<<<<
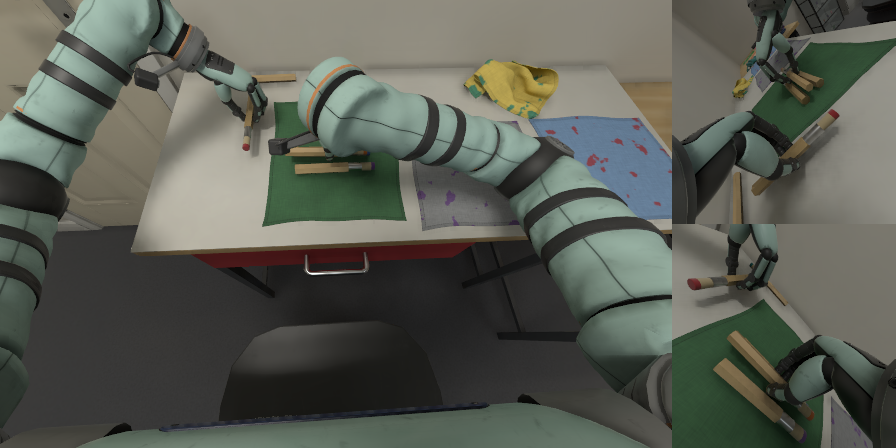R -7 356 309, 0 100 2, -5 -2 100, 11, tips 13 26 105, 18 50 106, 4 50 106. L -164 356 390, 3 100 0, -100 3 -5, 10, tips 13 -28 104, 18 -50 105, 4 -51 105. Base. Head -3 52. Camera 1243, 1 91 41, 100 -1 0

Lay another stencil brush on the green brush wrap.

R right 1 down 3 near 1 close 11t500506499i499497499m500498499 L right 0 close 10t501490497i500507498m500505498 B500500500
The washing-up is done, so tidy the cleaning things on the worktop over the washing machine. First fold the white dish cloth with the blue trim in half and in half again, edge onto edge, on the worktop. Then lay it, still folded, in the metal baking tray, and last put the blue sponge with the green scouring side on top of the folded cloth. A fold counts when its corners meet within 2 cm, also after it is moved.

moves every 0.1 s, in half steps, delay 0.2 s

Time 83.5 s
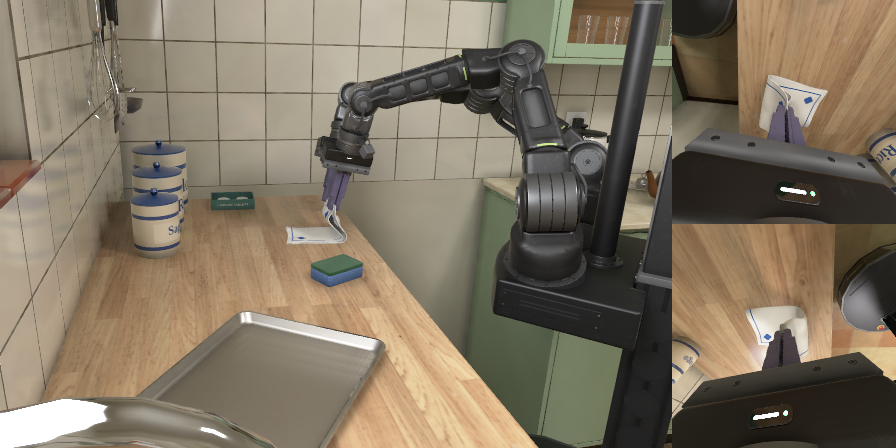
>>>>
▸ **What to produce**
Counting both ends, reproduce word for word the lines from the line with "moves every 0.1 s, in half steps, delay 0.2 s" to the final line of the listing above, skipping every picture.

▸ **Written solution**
moves every 0.1 s, in half steps, delay 0.2 s

Time 83.5 s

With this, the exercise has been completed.